Muitas vezes não agimos movidos pela razão e sim em função dos nossos preconceitos e inseguranças. Esses sentimentos, por sua vez, teriam a ver com o nosso medo: o medo estaria numa camada ainda mais profunda a orientar os alguns dos nossos sentimentos e então seria assim: por trás de um nosso preconceito estaria o medo, assim como ele também estaria por trás de nossas inseguranças.

Um exemplo que li sobre isso: um povo de uma comunidade mais isolada sentia medo - transfigurado em preconceito - em relação a um grupo de pessoas de outra raça que chegava ao local. Ora, que tipo de gente seria essa? Seriam eles violentos? Que apito eles tocariam, afinal? Esse estranhamento foi muito mais natural nos primórdios, mas ainda persiste em nós, em nossa cultura, embora já vivamos em contato frequente com outros povos. 

De todo modo o fato é que realmente sentimos muito medo. Mas isso não seria algo ruim e muito pelo contrário, afinal, a nossa sobrevivência dependeu muito desse sentimento e em boa medida ainda depende, pois ao agirmos orientados pelo medo nos livramos do perigo. O medo é um alarme que soa quando estamos diante de uma ameaça. Um barulho estranho num lugar ermo e o medo surge imediatamente para nos alertar que pode haver algo ameaçador por perto.

Logo, sendo o medo um dos responsáveis pela nossa sobrevivência, não é difícil imaginar o tamanho da carga emocional decorrente dele que pesa sobre nós. E por conta dessa carga emocional gigantesca a nossa visão muitas vezes é ofuscada: afinal, é melhor não perder muito tempo tentando compreender direito as coisas para não nos expormos ao risco. Nesse sentido, o medo não só nos avisa do perigo como também nos faz agir sem pestanejar: “na dúvida sobre o perigo, não perca tempo, não se arrisque!”, é o que o medo nos diz.

É verdade também que a intensidade do medo varia de pessoa para pessoa, bem como a forma de se lidar com ele. As circunstâncias peliculares da vida de cada indivíduo certamente também vai contribuir para moldar o medo de cada um. Assim é que os mais sensíveis ao medo, por vezes, tendem a enxergar a realidade de forma mais obscura, pois, não raro, as coisas se lhes apresentam a como mais ameaçadoras, sobretudo as coisas novas, ainda não vividas, ou as mudanças em algo que já estava estabelecido. E como o medo funciona não só como uma sirene a nos avisar do perigo, mas também como um impulso para que evitemos o risco sem titubear, os mais temerosos não estão dispostos a tentar entender a novidade ou a mudança que os amedronta.
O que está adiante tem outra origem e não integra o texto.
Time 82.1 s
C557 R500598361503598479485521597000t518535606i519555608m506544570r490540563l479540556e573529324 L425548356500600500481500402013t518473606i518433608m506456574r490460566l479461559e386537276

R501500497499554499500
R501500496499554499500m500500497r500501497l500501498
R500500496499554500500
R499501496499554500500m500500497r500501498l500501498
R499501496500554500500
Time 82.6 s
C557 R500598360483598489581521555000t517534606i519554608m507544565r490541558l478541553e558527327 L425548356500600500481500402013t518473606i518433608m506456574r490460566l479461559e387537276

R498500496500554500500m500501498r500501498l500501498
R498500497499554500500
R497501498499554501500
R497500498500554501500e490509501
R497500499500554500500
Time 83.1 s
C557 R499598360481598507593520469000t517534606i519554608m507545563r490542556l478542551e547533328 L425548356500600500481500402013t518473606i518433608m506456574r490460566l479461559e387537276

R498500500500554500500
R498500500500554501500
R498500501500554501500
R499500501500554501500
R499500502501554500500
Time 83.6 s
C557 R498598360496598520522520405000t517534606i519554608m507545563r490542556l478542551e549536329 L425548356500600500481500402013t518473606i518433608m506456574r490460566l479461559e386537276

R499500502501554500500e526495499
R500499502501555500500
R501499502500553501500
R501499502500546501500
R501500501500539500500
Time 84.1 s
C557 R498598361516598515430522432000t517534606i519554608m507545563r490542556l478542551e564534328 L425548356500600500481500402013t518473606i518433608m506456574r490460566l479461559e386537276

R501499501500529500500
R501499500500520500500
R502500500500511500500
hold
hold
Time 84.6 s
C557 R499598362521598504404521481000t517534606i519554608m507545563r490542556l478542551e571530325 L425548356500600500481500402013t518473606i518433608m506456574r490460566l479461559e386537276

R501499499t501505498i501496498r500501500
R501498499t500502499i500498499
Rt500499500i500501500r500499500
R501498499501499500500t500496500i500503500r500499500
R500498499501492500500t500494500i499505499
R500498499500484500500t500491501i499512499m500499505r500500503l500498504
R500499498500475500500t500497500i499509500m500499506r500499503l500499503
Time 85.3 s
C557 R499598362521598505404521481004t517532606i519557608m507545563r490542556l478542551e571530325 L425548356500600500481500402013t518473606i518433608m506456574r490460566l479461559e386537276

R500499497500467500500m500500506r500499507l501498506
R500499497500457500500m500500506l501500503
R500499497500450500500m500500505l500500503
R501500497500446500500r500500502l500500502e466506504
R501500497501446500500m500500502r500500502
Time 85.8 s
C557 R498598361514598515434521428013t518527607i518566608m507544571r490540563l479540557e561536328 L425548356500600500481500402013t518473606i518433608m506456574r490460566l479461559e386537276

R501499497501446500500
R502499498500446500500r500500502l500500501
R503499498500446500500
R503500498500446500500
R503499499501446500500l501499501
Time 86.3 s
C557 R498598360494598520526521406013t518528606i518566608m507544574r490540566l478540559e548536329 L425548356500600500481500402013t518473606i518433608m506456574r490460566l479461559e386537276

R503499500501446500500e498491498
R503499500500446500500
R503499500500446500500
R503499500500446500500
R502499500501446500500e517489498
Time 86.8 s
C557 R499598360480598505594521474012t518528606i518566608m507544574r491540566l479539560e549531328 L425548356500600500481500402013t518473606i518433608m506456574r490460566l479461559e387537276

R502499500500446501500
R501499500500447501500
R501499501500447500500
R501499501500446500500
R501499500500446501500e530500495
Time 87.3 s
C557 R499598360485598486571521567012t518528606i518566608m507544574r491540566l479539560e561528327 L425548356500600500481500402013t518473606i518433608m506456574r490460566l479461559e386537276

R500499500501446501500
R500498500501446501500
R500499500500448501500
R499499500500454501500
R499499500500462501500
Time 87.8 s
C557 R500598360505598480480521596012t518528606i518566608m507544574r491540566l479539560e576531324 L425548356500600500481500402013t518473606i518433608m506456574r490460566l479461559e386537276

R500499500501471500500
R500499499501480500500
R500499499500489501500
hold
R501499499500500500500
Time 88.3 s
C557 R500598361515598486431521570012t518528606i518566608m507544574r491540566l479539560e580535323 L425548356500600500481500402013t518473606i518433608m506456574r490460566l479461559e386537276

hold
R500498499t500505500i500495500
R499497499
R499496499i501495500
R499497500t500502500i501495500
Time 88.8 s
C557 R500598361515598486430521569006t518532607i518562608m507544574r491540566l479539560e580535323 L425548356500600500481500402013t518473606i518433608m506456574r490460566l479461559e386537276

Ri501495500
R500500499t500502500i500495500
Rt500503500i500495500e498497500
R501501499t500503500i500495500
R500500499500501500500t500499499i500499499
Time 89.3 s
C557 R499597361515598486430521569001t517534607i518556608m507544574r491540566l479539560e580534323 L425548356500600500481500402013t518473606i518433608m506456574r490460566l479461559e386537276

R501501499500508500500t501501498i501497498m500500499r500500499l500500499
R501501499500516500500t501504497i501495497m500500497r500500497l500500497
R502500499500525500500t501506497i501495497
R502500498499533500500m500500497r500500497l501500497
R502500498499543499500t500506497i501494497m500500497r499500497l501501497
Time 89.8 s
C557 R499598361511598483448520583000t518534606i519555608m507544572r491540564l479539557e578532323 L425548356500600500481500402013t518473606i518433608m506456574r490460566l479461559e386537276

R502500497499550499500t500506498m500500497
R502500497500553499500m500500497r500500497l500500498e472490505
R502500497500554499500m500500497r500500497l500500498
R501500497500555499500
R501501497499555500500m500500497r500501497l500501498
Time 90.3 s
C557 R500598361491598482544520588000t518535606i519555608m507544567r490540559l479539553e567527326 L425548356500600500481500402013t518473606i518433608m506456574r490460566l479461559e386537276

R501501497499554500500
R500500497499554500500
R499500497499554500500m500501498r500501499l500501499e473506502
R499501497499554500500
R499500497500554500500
Assim é que o mesmo medo que nos salva a vida também age sobre nós como uma força que nos impede de trilhar por novos caminhos, de fazer novas descobertas, de poder compreender outras formas de viver, de pensar a vida.

E como lidamos com essa situação? Quem sabe o segredo esteja em conseguir temperar as coisas, de modo a não perder o medo, pois ele nos é vital, mas também de não permitir que ele nos embote demais a vida. 

E como fazê-lo? Um bom começo parecer ser o de tomarmos consciência de que o medo sempre estará a nos orientar, mesmo que não o percebamos claramente, e também que ele é um exagerado por natureza e soará por cautela muitas vezes, mesmo em situações não temerárias.

Vale ter em mente ainda que pela força que exerce sobre o nosso modo de agir o medo sempre serviu de instrumento de dominação. Não raro vemos lideranças econômicas, políticas, religiosas valendo-se do medo para impor as suas vontades aos outros, de modo que vale a pena manter um olhar crítico para esse tipo de coisa para não sermos vítimas dessa emboscada.

Em resumo, parece-nos um bom caminho o de termos consciência de que o mesmo medo que nos salva a vida é também o que limita a nossa existência e impede possamos viver mais plenamente, impede que possamos desabrochar e de exercer toda a nossa potência vital, que é, aliás, para muitos, a razão de estarmos aqui.